Understanding the social contract

The Lagos Internal Revenue Service (LIRS) has said that there is multiplicity in the interface between taxable entities, as opposed to the perceived notion of the country having multiple taxation.

In differentiating between both, the state tax regulator said multiple taxation would happen when a tax base (or a single taxable income) was subjected to tax more than once either by the same tax authority or more than one tax authority. However, agencies of the different tiers of government often taxed a business on separate items that were in line with the laws backing them, the LIRS said.

“We do not have multiple taxation in Nigeria and, by extension, Lagos State. What we have is multiplicity of interface between taxable entities (business inclusive) and tax authorities,” Tola Seriki, assistant director, informal sector, LIRS, said while presenting a paper in a breakfast meeting organised by the Nigerian-American Chamber of Commerce on Thursday.

Seriki, who presented the paper on behalf of his boss and executive chairman, LIRS, Ayodele Subair, noted that local governments in the state were empowered by law to collect levies, dues and rates, stressing that those should never be misconstrued as taxes.

Companies operating in Nigeria have overtime raised the alarm over a harsh operating environment, with about 60 percent of top CEOs who were respondents in a Manufacturers Association of Nigeria (MAN) survey citing tax multiplicity as the biggest threat hurting growth of business.

This was one of the many reasons why the Federal government in February signed the Finance bill into law, to relapse some of the stringent conditions in the country’s tax system and bring more people into the tax net.

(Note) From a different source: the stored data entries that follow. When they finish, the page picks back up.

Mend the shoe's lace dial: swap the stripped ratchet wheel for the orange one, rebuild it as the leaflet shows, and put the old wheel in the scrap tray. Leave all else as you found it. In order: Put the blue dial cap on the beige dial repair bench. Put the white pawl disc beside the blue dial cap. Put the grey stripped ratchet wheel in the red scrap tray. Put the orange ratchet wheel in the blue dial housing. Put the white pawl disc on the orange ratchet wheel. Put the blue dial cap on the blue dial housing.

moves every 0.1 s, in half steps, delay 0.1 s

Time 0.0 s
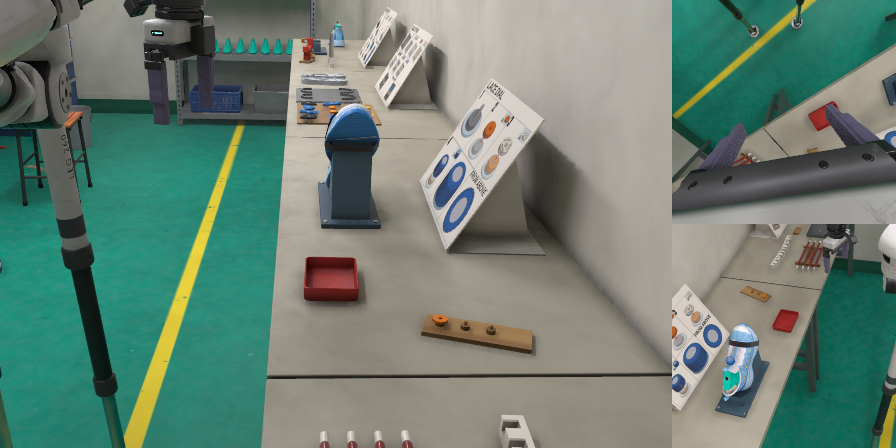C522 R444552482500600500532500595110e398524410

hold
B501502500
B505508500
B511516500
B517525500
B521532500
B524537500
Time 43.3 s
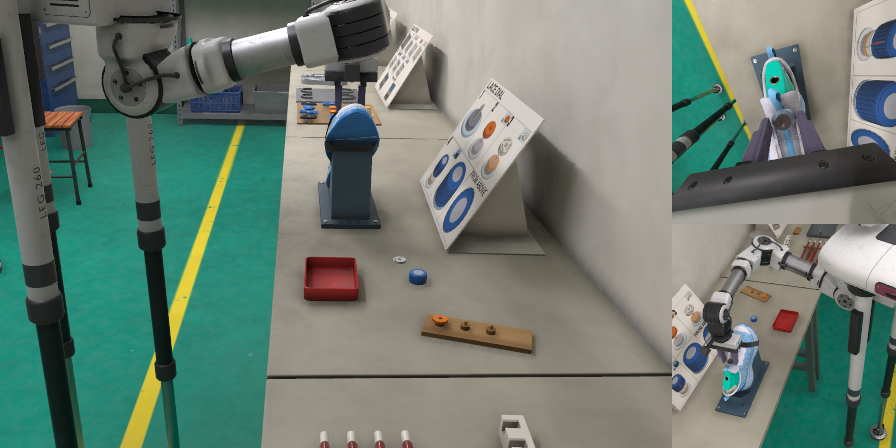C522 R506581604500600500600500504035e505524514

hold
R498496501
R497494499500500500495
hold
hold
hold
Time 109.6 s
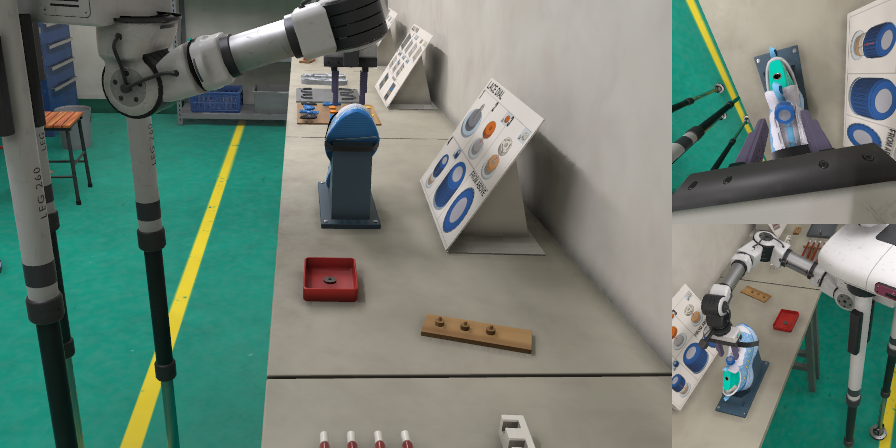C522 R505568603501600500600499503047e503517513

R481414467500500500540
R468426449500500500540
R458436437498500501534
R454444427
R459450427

LIRS said the lack of credible data were some of the numerous challenges hurting the whole spectrum of tax administration in the country. It, however, believed that the Joint Tax Board’s Tax Identity Number (TIN) project, done in collaboration with existing biometric-based identity management database, especially the Bank Verification Number (BVN) and the National Identity Number (NIN), should substantially address this challenge.

At the state level, Seriki explained that the tax agency had so far adopted the accelerated tax audits of back years by engaging over 1,000 professional accountants and tax practitioners to collate tax audit data and assist in tax payers’ enumeration; direct bank lodgments by linking over 1200 branches of banks on-line, and also automating revenue receipt process.

Oluwatoyin Akomolafe, president of the Nigerian-American Chamber (NACC), said the LIRS had increased the state’s Internally Generated Revenue (IGR) by executing various pioneering programmes and implementing strategies, impacting positively on revenue generation and collection.

“Governments all over the world require revenue to augment the spending needs to maintain an adequate level of public investment and social services,” he said,

“Though taxation may not be the most important source of revenue to the government in terms of the magnitude of revenue derivable from taxation, it is the most important source of revenue to the government, from the point of view of certainty, and consistency of taxation,” he further said.